What sprouts might begin with a look like:
  • A new for-profit enterprise with new income possibilities for the budding entrepreneur and for the people that this business may employ in the future;
  • A new nonprofit service organization that fills a gap in needed services or provides services in ways that are more accessible or community-friendly than what is currently available;
  • A group that develops the know-how and clout that has is needed to elevate community voice and shift the power dynamic in their community to bring about desired change.
The art of working from a "we begin with residents" lens is about watching as the possibilities begin to sprout, with conversations and learning opportunities that nourish - not steer - those ideas.
  • It's about recognizing a budding entrepreneur without steering that entrepreneur into starting a nonprofit.  Instead, it's about connecting that person or group to people who are knowledgeable about starting small businesses.
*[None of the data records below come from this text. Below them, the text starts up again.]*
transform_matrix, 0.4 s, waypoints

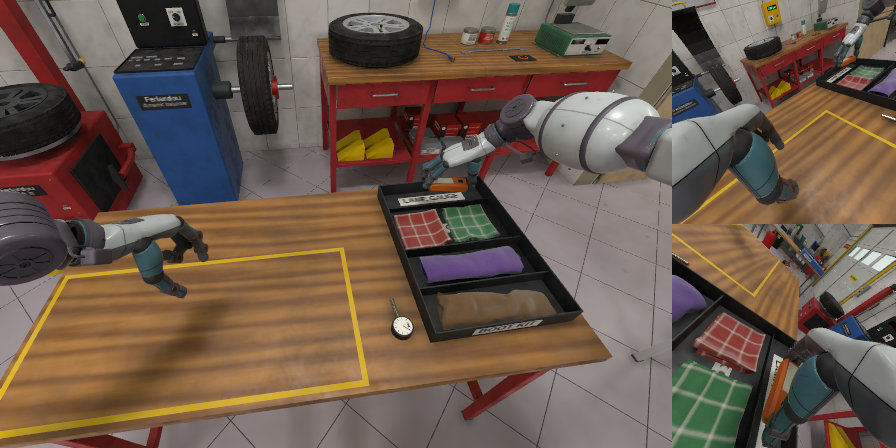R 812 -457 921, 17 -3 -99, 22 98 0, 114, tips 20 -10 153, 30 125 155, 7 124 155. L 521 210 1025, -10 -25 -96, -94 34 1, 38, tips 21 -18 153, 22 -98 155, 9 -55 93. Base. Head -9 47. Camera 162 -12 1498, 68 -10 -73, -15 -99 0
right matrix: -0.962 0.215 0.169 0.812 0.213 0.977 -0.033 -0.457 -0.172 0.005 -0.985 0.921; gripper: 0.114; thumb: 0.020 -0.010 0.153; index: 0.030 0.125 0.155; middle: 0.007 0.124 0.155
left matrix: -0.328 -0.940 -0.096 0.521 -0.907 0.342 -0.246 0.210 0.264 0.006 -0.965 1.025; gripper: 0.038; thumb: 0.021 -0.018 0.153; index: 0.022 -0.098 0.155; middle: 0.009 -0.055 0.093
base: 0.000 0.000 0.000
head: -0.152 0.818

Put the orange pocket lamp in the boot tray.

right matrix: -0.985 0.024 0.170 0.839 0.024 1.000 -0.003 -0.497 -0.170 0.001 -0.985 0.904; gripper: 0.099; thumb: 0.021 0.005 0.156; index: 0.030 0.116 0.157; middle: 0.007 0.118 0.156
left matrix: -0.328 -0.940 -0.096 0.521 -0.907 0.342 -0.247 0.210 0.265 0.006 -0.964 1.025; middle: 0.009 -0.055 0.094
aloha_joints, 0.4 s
  • It's about asking good questions if the idea that is sprouting is really about starting a nonprofit to provide services, and not kicking into auto drive with advice about starting a new nonprofit. You can ask if this a service that's needed but not currently available, or is this something that is offered but not in a way that is accessible, appropriate, affordable or community friendly? And if the service is indeed currently available but falling short in some areas, use your position as a funder to help make the connections that would could create new partnerships or challenge the current service-provider status quo.
  • It's about continuing to expose those who are seeking short-term solutions to problems that have deep-rooted policy origins to information about root causes while not doing your own "bonsai" type shaping to turn the group into something it doesn't really want to be.
I firmly believe that we can indeed use the small grants programs associated with grassroots grantmaking to do very specific work. We can invite ideas that have to do with access to healthy food or less isolation for the elderly or advancing social change. But if we are indeed working from a "we begin with residents" point of view, what will sprout will still look more like a meadow than a garden. We can single out the ideas that match our priorities, but need to think about what we will do with the others. Will we treat them as weeds and forget that they are re-populating the active citizen landscape in our community? Or will we respect the possibilities that they represent and make the connections needed to help them flower, even if what they need next is not us?

To me, this is the art of big thinking about small grants. How does this work for you?